Nimble panics and reboots when nimble_port_stop is called because of too short timeout.

jhnlmn commented 2 years ago

https://github.com/espressif/esp-nimble/blob/1dc1ec6e76b0ab3bf93cc9f1ff7a2a09141e7c61/porting/npl/freertos/src/npl_os_freertos.c#L393

https://github.com/espressif/esp-nimble/blob/1dc1ec6e76b0ab3bf93cc9f1ff7a2a09141e7c61/nimble/host/src/ble_hs_stop.c this calls ble_npl_callout_reset(&ble_hs_stop_terminate_tmo, ble_npl_time_ms_to_ticks32(BLE_HOST_STOP_TIMEOUT_MS) which converts BLE_HOST_STOP_TIMEOUT_MS (which is 2000) to 200 if CONFIG_FREERTOS_HZ=100 But https://github.com/espressif/esp-nimble/blob/1dc1ec6e76b0ab3bf93cc9f1ff7a2a09141e7c61/porting/npl/freertos/src/npl_os_freertos.c calls esp_timer_start_once(co->handle, ticks*1000), so 200 ticks is converted to 200,000 microseconds, which is too short - very often connections are not closed within 200 ms and then I get panic: assert failed: spinlock_acquire spinlock.h:123 ((result == SPINLOCK_FREE) == (lock->count == 0))

So, there are 2 issues here:

Simple, replace ticks1000 by ble_npl_time_ticks_to_ms32(ticks)1000LL
but what if 2 second timeout is not enough? Would it panic again? Is it possible to cleanup connections cleanly, without panics or crashes, regardless whether timeout happened or not?

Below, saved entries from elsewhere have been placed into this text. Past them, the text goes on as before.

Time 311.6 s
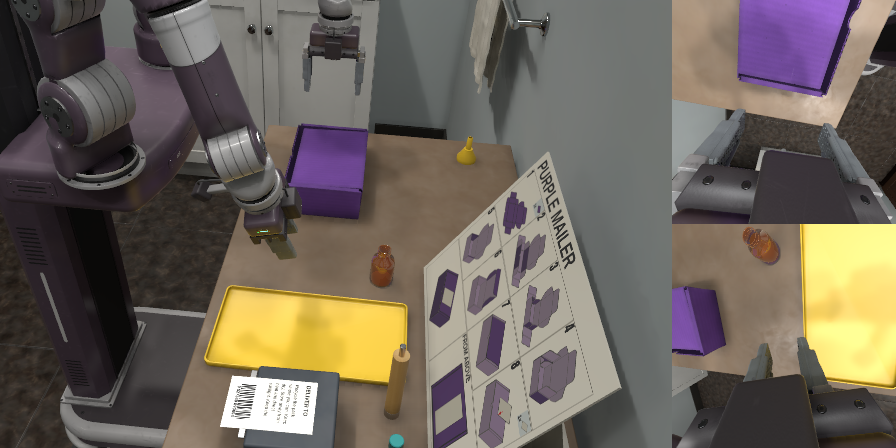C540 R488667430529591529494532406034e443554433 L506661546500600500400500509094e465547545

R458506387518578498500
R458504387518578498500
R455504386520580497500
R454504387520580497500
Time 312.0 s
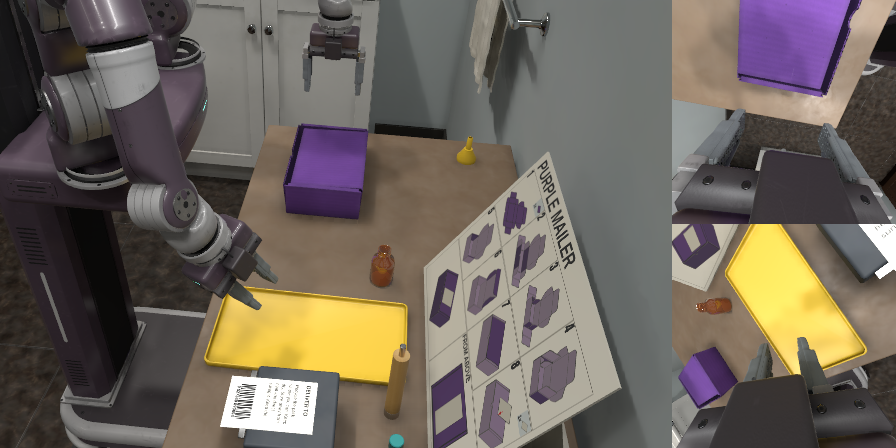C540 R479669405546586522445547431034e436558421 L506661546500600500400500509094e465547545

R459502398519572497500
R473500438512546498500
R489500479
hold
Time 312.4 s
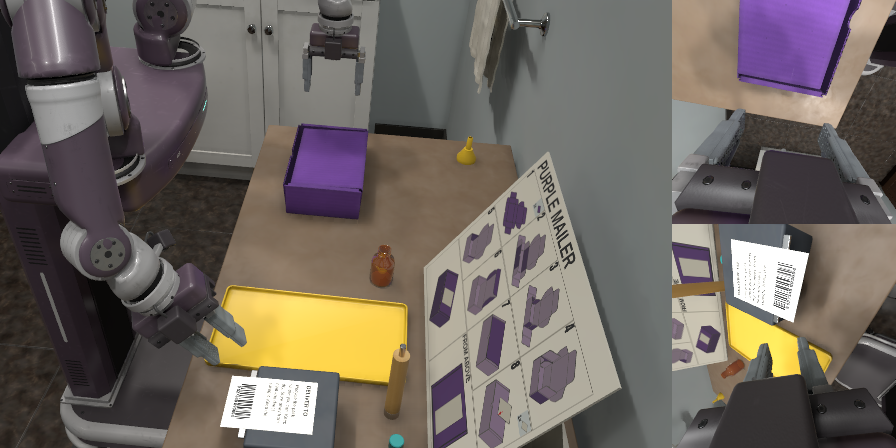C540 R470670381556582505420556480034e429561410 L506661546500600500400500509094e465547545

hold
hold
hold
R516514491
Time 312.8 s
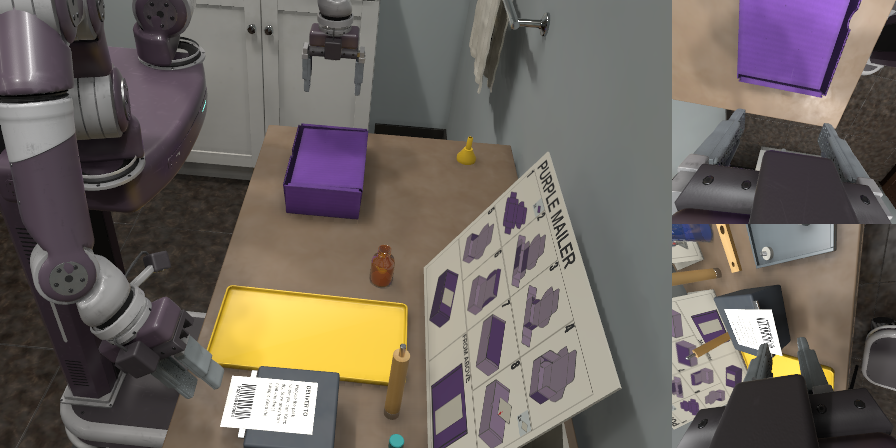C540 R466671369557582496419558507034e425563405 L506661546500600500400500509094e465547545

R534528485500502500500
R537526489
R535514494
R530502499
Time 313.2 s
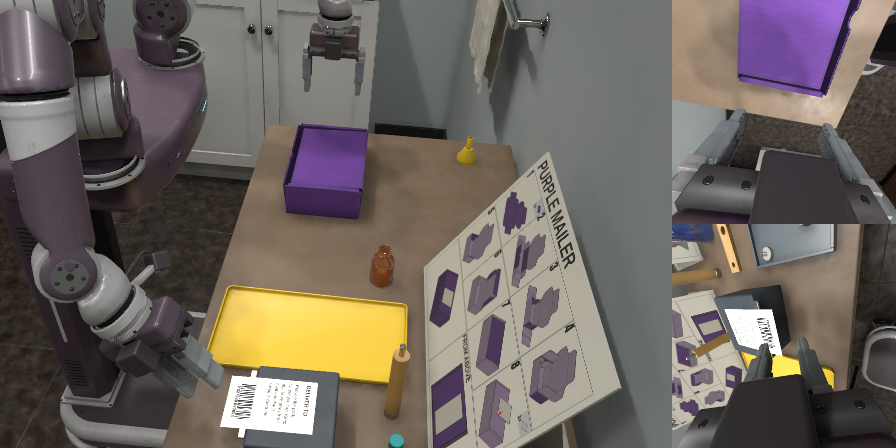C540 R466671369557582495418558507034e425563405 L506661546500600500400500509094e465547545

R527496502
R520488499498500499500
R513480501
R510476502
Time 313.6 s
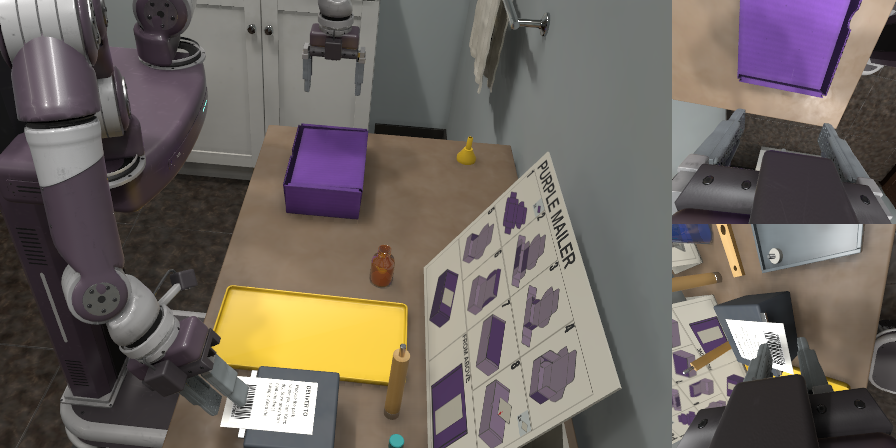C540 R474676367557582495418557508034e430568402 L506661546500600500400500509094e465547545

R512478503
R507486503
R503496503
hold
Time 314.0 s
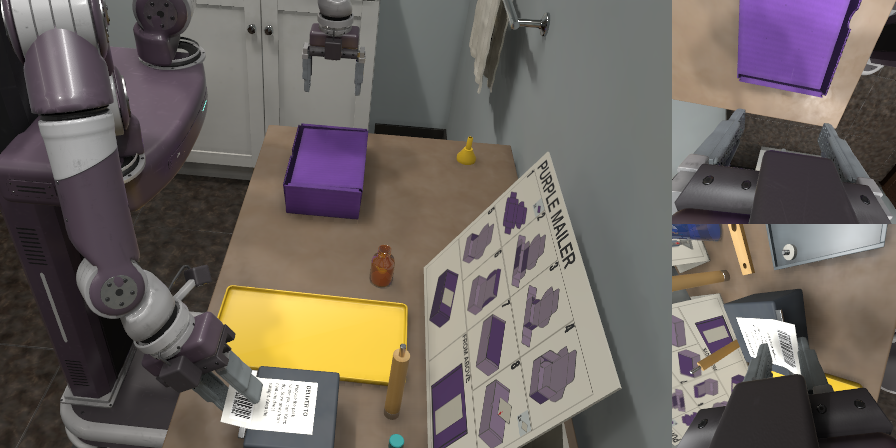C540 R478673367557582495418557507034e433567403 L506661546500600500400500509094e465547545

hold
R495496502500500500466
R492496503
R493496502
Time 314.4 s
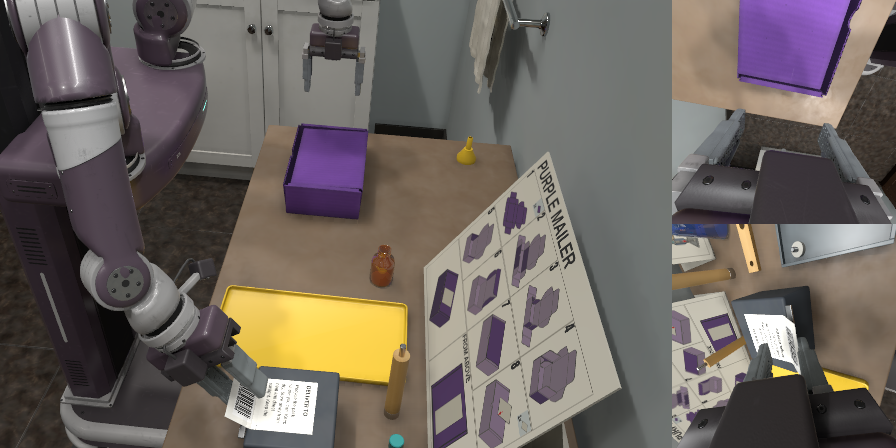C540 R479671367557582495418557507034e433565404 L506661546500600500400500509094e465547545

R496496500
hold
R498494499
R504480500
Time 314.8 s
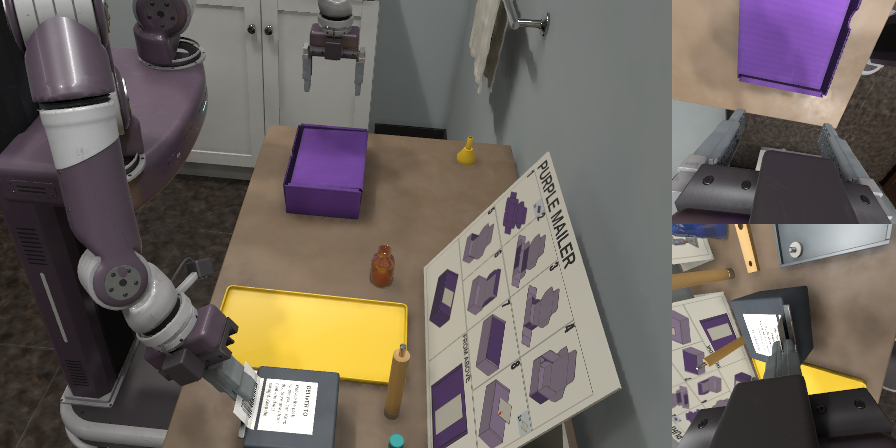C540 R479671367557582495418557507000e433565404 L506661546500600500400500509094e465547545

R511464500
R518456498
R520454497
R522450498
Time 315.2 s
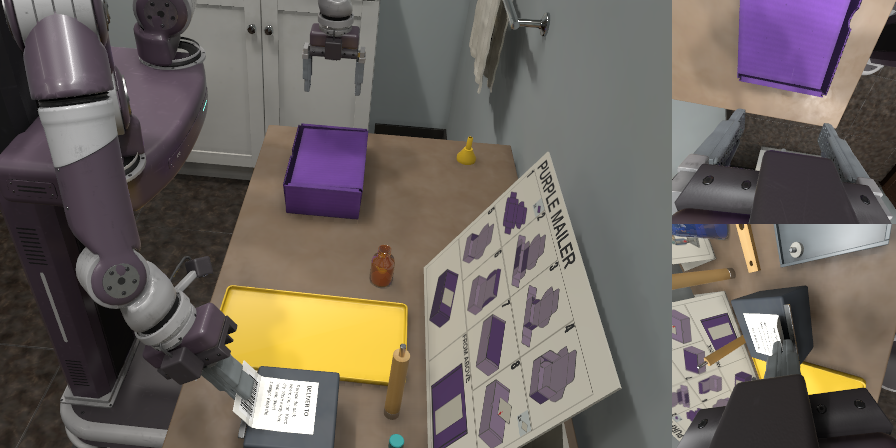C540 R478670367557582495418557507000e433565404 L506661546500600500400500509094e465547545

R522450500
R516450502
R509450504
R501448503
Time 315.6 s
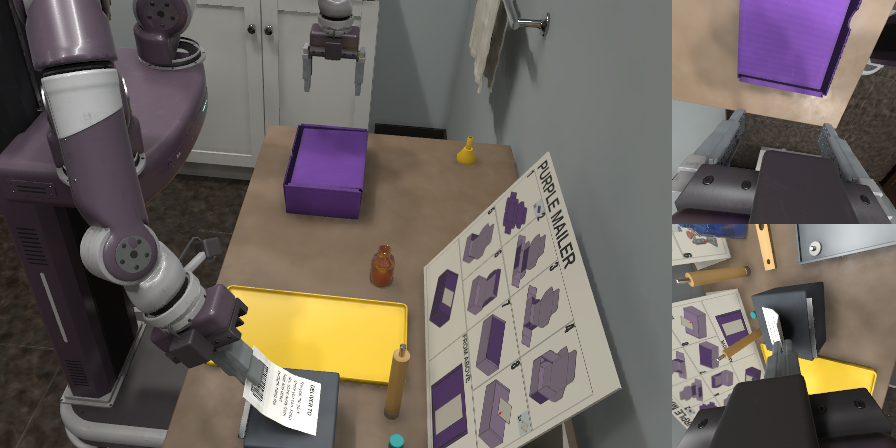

PS: I found that the problem is worse: some callers ble_npl_callout_reset are passing values in ticks, for example in https://github.com/espressif/esp-nimble/blob/1dc1ec6e76b0ab3bf93cc9f1ff7a2a09141e7c61/nimble/transport/socket/src/ble_hci_socket.c but other places, such as: https://github.com/espressif/esp-nimble/blob/1dc1ec6e76b0ab3bf93cc9f1ff7a2a09141e7c61/nimble/controller/src/ble_ll_conn.c use timeout from BLE_LL_CONN_AUTH_PYLD_OS_TMO, which is: BLE_LL_CONN_AUTH_PYLD_OS_TMO(x) ble_npl_time_ms_to_ticks32((x) * 10) so, it multiplies ticks by 10. So, somebody should verify all calls to ble_npl_callout_reset and make sure they are in the same units.

ESPAbhinav commented 1 year ago

Hi @jhnlmn,

https://github.com/espressif/esp-nimble/blob/1dc1ec6e76b0ab3bf93cc9f1ff7a2a09141e7c61/nimble/host/src/ble_hs_stop.c this calls ble_npl_callout_reset(&ble_hs_stop_terminate_tmo, ble_npl_time_ms_to_ticks32(BLE_HOST_STOP_TIMEOUT_MS) which converts BLE_HOST_STOP_TIMEOUT_MS (which is 2000) to 200 if CONFIG_FREERTOS_HZ=100 and CONFIG_BT_NIMBLE_USE_ESP_TIMER flag is disabled.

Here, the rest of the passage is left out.